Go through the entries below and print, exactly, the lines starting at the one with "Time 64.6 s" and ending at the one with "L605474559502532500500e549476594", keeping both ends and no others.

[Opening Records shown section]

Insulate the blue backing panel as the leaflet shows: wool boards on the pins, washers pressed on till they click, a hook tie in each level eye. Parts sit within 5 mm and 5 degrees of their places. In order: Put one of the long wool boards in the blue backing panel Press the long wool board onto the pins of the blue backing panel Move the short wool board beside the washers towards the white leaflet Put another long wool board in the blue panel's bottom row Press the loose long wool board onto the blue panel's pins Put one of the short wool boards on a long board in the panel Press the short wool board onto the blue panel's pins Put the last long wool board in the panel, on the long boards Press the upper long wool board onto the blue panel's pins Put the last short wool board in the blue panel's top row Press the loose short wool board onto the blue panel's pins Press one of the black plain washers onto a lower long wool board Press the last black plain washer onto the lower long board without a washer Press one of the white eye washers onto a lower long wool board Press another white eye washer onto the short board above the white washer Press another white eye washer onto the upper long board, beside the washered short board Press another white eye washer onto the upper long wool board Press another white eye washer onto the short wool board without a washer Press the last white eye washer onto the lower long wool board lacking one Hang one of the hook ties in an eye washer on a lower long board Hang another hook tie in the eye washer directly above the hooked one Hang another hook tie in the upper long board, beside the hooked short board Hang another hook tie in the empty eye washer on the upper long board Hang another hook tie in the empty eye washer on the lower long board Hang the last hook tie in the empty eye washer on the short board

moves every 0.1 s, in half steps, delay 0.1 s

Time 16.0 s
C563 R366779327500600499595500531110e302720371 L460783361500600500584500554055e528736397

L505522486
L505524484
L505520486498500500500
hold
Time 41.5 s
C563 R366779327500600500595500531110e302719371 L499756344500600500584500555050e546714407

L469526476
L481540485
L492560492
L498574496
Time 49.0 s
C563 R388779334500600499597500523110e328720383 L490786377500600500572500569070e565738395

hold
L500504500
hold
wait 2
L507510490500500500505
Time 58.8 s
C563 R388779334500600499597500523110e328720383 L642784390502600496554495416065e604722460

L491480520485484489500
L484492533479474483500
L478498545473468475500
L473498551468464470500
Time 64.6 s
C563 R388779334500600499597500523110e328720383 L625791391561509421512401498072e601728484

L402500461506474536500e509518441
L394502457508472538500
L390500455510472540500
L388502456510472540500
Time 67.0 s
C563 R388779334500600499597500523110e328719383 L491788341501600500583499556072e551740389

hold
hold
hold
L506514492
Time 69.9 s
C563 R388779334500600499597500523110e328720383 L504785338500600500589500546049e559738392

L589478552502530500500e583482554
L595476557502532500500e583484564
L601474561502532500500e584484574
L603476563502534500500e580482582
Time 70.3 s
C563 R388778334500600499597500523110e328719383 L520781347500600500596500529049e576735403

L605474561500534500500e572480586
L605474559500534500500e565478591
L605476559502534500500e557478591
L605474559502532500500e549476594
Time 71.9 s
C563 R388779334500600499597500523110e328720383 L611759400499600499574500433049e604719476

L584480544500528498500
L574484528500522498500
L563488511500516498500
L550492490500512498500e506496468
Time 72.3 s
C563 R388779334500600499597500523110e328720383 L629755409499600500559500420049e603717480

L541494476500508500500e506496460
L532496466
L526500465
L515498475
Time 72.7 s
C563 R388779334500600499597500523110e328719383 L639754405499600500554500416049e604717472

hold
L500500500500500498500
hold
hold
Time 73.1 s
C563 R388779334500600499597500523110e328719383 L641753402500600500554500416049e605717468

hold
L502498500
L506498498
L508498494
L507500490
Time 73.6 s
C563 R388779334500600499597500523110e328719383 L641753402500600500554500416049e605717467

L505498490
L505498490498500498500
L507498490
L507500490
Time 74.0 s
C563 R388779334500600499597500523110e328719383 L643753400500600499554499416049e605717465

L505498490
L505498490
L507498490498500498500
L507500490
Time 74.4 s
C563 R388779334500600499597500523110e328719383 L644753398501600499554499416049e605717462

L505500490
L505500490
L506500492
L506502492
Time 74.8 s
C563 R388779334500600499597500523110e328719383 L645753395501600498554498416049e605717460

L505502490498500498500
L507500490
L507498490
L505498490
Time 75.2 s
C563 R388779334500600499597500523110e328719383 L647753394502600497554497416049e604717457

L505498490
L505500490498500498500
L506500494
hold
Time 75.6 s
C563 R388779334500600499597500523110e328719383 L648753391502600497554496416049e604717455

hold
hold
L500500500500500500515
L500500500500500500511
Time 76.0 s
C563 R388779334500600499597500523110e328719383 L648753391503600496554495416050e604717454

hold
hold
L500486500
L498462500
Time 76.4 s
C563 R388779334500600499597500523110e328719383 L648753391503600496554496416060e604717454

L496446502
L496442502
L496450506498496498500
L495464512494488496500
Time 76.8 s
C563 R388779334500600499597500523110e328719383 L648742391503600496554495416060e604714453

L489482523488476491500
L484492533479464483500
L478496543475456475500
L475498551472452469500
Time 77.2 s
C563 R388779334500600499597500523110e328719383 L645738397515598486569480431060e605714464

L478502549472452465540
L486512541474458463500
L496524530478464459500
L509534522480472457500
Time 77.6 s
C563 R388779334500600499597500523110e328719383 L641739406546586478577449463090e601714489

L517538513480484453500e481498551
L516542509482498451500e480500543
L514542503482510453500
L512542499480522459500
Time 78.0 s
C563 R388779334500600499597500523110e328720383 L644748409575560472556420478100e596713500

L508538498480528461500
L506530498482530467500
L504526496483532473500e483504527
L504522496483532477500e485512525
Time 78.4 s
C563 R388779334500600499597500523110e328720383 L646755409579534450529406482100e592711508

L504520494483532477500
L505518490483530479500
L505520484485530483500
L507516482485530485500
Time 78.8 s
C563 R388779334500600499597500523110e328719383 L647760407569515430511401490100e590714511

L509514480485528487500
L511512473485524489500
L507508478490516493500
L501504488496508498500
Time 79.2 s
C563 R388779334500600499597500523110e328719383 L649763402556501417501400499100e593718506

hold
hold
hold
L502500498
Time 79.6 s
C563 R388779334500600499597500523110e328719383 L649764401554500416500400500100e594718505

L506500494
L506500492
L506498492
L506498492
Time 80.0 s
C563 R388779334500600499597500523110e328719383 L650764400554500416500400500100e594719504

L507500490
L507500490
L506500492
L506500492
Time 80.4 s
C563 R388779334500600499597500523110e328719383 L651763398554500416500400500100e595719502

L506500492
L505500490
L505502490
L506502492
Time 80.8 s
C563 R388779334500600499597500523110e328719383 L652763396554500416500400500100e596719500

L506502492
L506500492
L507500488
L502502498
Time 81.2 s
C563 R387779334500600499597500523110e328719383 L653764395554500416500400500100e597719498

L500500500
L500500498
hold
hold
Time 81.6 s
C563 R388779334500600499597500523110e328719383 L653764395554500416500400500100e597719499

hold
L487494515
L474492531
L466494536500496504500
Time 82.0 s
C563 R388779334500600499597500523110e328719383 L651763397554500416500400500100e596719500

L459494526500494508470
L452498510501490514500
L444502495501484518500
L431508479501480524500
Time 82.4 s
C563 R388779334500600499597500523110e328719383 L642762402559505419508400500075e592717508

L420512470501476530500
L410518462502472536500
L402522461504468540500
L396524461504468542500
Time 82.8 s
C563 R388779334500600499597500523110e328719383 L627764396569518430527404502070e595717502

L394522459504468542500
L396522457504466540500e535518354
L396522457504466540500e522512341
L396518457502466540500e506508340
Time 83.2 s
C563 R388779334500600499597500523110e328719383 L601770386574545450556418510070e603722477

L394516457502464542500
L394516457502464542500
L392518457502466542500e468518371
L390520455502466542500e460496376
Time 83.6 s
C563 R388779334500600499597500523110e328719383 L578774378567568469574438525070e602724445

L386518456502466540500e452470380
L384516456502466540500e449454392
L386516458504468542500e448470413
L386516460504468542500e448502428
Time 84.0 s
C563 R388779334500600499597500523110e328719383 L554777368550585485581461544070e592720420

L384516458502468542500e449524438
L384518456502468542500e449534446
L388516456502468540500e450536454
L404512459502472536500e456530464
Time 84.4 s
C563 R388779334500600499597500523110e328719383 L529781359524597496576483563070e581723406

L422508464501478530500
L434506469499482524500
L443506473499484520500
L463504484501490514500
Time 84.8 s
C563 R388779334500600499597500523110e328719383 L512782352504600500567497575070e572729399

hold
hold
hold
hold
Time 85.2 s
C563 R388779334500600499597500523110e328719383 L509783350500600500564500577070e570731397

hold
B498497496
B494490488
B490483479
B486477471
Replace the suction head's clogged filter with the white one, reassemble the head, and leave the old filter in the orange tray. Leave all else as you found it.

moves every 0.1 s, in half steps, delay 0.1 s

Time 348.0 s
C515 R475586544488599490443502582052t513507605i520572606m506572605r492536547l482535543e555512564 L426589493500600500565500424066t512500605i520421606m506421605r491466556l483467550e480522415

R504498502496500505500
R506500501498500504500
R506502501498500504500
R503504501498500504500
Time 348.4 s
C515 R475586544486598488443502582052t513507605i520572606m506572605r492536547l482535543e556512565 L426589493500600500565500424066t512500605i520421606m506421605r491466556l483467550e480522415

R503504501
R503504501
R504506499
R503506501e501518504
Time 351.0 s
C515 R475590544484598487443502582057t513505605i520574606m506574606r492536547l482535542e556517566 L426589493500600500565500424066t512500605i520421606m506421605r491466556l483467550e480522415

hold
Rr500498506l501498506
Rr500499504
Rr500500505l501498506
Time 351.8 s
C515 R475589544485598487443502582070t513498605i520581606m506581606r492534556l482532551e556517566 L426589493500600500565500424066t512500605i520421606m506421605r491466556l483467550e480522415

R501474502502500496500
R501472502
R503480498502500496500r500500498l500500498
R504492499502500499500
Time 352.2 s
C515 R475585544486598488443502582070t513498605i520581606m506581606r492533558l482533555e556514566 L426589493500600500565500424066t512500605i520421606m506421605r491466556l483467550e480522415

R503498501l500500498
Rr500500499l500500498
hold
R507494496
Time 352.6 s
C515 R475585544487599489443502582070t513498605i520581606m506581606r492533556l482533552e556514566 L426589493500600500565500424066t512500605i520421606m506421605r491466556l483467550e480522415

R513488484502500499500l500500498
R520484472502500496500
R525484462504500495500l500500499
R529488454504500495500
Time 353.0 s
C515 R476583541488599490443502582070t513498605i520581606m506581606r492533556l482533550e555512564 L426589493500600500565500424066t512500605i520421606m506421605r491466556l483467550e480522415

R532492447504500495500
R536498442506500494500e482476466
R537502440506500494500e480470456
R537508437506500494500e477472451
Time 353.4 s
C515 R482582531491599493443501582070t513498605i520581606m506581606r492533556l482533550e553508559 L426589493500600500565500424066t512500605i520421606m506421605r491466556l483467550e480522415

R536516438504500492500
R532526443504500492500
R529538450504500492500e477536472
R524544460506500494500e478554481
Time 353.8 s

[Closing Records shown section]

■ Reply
Time 64.6 s
C563 R388779334500600499597500523110e328720383 L625791391561509421512401498072e601728484

L402500461506474536500e509518441
L394502457508472538500
L390500455510472540500
L388502456510472540500
Time 67.0 s
C563 R388779334500600499597500523110e328719383 L491788341501600500583499556072e551740389

hold
hold
hold
L506514492
Time 69.9 s
C563 R388779334500600499597500523110e328720383 L504785338500600500589500546049e559738392

L589478552502530500500e583482554
L595476557502532500500e583484564
L601474561502532500500e584484574
L603476563502534500500e580482582
Time 70.3 s
C563 R388778334500600499597500523110e328719383 L520781347500600500596500529049e576735403

L605474561500534500500e572480586
L605474559500534500500e565478591
L605476559502534500500e557478591
L605474559502532500500e549476594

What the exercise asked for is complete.